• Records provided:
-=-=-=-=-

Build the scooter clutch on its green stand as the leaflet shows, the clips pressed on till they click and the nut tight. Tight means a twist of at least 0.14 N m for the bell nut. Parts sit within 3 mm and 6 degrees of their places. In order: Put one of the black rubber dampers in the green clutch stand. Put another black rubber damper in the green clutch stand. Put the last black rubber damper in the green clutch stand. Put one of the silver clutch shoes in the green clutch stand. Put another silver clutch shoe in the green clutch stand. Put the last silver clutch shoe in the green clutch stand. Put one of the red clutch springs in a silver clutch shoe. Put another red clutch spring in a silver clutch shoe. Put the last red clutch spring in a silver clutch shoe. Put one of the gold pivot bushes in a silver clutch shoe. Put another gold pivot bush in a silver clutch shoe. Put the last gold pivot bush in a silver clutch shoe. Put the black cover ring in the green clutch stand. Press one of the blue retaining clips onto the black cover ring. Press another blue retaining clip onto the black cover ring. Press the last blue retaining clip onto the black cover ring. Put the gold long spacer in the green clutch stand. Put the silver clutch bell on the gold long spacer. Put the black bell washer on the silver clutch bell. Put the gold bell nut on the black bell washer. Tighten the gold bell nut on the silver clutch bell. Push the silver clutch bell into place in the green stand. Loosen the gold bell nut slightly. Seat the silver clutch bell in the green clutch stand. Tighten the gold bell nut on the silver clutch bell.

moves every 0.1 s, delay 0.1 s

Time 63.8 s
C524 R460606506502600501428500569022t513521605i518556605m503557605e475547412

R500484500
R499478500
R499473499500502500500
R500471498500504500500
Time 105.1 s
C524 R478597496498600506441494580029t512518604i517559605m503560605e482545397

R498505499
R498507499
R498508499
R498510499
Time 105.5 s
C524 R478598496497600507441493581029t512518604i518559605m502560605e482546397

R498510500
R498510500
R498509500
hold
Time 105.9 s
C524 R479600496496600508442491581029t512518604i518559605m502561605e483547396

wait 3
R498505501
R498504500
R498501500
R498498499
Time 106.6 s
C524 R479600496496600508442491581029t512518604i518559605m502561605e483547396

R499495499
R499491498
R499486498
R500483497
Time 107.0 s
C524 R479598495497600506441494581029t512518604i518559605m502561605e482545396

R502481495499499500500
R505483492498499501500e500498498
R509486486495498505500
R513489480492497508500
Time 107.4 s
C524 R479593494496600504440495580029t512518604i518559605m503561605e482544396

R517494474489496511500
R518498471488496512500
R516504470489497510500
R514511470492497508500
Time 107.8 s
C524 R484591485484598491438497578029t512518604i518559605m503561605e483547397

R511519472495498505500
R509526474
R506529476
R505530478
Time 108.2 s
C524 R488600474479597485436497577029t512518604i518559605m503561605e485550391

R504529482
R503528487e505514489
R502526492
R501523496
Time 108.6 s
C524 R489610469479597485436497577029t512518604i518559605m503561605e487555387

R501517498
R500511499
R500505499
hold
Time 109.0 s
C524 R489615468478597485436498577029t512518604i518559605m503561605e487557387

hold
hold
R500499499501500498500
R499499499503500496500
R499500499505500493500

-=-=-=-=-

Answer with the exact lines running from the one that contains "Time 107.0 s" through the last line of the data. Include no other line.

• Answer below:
Time 107.0 s
C524 R479598495497600506441494581029t512518604i518559605m502561605e482545396

R502481495499499500500
R505483492498499501500e500498498
R509486486495498505500
R513489480492497508500
Time 107.4 s
C524 R479593494496600504440495580029t512518604i518559605m503561605e482544396

R517494474489496511500
R518498471488496512500
R516504470489497510500
R514511470492497508500
Time 107.8 s
C524 R484591485484598491438497578029t512518604i518559605m503561605e483547397

R511519472495498505500
R509526474
R506529476
R505530478
Time 108.2 s
C524 R488600474479597485436497577029t512518604i518559605m503561605e485550391

R504529482
R503528487e505514489
R502526492
R501523496
Time 108.6 s
C524 R489610469479597485436497577029t512518604i518559605m503561605e487555387

R501517498
R500511499
R500505499
hold
Time 109.0 s
C524 R489615468478597485436498577029t512518604i518559605m503561605e487557387

hold
hold
R500499499501500498500
R499499499503500496500
R499500499505500493500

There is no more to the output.